Model III includes point estimates for race/ethnicity by education interaction terms. Figure 1 and Figure 2 provide visual displays of the statistically significant interaction terms identified in our third logistic regression equation. First, Figure 1 displays the statistically significant interaction between race and education. As the figure indicates, non-Hispanic blacks displayed a higher predicted probability of cognitive impairment relative to non-Hispanic whites, particularly at the lowest levels of education, suggesting that lower levels of education are more detrimental to non-Hispanic blacks than for their white peers. The disparity in probability of poor cognitive health began to shrink as education increased. The convergence in the predicted probability of cognitive impairment was found to be driven by the stronger effect of higher education for non-Hispanic blacks relative to their non-Hispanic white peers. The patterns displayed here do not provide support for H3, and instead are more in line with the prediction made by H4.
Figure 2 graphs the detected interaction between Mexican ethnicity and education. While non-Hispanic blacks were found to experience higher predicted probabilities of cognitive impairment than non-Hispanic whites at all levels of education, Mexican Americans had a lower predicted probability of being cognitively impaired than non-Hispanic whites. This pattern played out at all levels of education up until around 12 years. After 12 years of education (equivalent of high school graduate), non-Hispanic whites displayed a lower probability of impairment. The pattern of disparity in cognitive impairment across ethnicity is driven largely by the stronger returns of education for non-Hispanic whites than for Mexican Americans. Indeed, Mexican Americans maintain a low probability of impairment across years of education and experience only a marginal return to their cognitive health. As was the case for Figure 1, the disparity in cognitive impairment between Mexican Americans and whites is widest at lower levels of education. Results herein are contrary to the prediction made in H3, while H4 receives support. It is important to note that caution should be taken when interpreting the results laid out in Figure 2. While the results are significant, issues with sample size prevent us from having full certainty in the estimates. We will discuss this limitation further in the discussion section.

5. Discussion

This study examined the association between education and cognitive impairment by race/ethnicity among a nationally representative sample of US adults ≥65 years of age. We tested the hypothesis that non-Hispanic blacks and Mexican Americans would have a greater risk for cognitive impairment compared to non-Hispanic whites. We also assessed if years of education would mediate racial/ethnic differences in cognitive impairment. Furthermore, we aimed to test two hypotheses proposed in the literature to explain how education might operate on health —the minority poverty hypothesis and the diminishing returns hypothesis. We tested whether increasing years of education would provide blacks and Mexican Americans similar protection against cognitive impairment as for whites. Support for the diminishing returns hypothesis would entail blacks and Mexican Americans maintaining greater likelihood of cognitive impairment than whites even at the highest level of education. Conversely, narrowing of the gap in cognitive impairment between blacks or Mexican Americans and whites with increasing years of education would provide evidence for the minority poverty hypothesis.

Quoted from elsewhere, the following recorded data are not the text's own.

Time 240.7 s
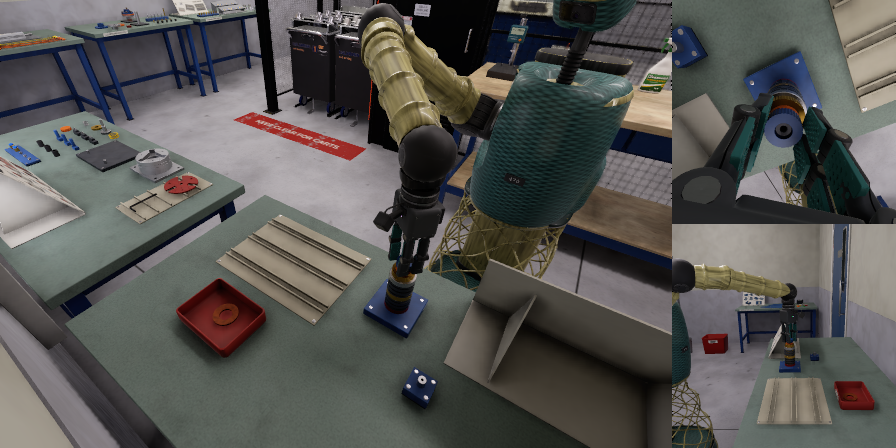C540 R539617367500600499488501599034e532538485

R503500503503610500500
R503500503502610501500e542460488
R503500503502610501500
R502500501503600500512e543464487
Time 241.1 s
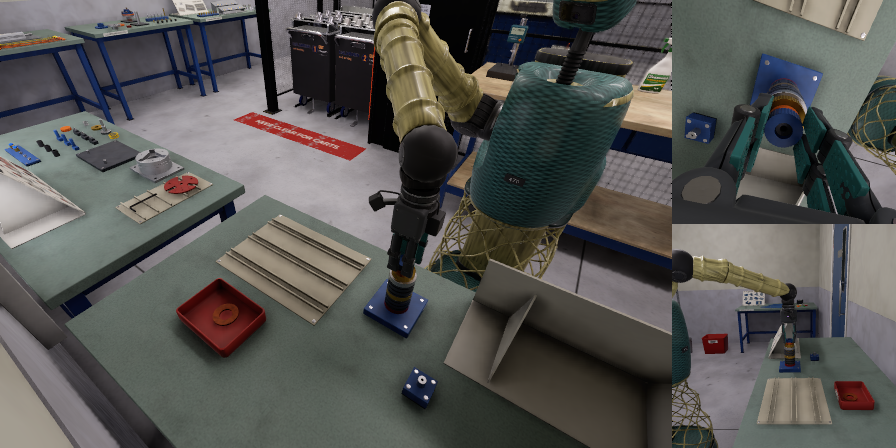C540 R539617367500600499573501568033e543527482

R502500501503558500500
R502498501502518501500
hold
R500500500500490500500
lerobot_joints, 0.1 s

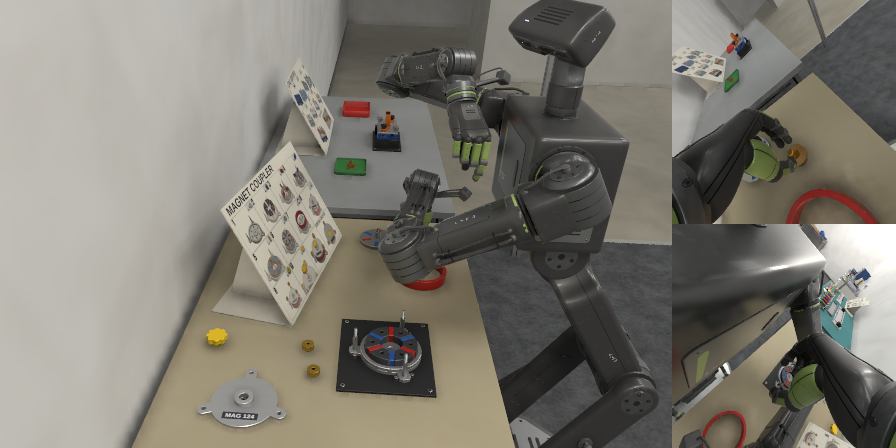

We find that black and Mexican American older adults have higher odds of being cognitively impaired compared to their white peers. For example, blacks were found to have 256% higher odds of being cognitively impaired compared to whites, while Mexican Americans had 96% higher odds of cognitive impairment than whites. These disparities were present even with the inclusion of various sociodemographic, health status, and behavioral risk measures. Thus, we examined specifically the effect of years of education on these racial/ethnic disparities. We found that years of education fully attenuated the difference in odds of cognitive impairment for Mexican Americans; however, blacks continued to have 166% higher odds of cognitive impairment compared to whites.

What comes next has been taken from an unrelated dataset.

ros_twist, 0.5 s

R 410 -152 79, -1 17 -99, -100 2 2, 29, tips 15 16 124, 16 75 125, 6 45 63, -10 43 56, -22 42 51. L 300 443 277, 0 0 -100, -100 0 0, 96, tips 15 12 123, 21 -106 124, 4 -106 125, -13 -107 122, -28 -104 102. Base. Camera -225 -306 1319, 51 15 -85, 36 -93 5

Next, our analysis of interaction terms between years of education and race and ethnicity showed that the effects of education on cognitive impairment is shaped by race and ethnicity. First, non-Hispanic blacks significantly benefit from more years of education, such that the cognitive impairment gap between non-Hispanic blacks and whites steadily decreases with increasing years of education and ultimately closes at the highest level of education. Thus, this provides support for the minority poverty hypothesis as disparities are concentrated at lower levels of education while more educational attainment appears to reduce black adults’ likelihood of cognitive impairment. Our findings are consistent with Barnes and colleagues’ work that found that Chicago-based blacks experience greater returns of higher education to cognitive functioning in later life [10].

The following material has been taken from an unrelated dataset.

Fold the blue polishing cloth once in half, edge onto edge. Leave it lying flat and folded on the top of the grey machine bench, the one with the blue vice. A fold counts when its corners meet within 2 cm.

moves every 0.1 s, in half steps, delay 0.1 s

When comparing the effect of education on cognitive impairment between Mexican Americans and whites, we found an interesting pattern. While we still find that the disparity in cognition is widest at the lower levels of education, we also find that it is non-Hispanic whites that have a higher probability of cognitive impairment then Mexican Americans across education level, a result that is contrary to the minority poverty hypothesis. Further, with increasing years of education, non-Hispanic whites exhibit lowering of the odds of being cognitively impaired while the impact of increasing years of education is minimal for Mexican Americans. Thus, at least when thinking about Mexican American and non-Hispanic white disparities in cognitive impairment, it is the majority and not the minority group that is disadvantaged more by low levels of education. We argue that there are two possibilities for these findings. First, it is possible that these results reflect the so-called Hispanic health paradox, which posits that even in spite of lower SES, Hispanics in the U.S. fair better than their non-Hispanic white counterparts in regard to health [31]. While this phenomenon is consistently shown for various health conditions and mortality, research using cognition as an outcome presents mixed results [32]. A second possibility is that the results are merely an artifact of our modeling choices and inadequate statistical power given the small number of Mexican Americans in the analytic sample coded as having cognitive impairment. We discuss this possibility more in the limitations section.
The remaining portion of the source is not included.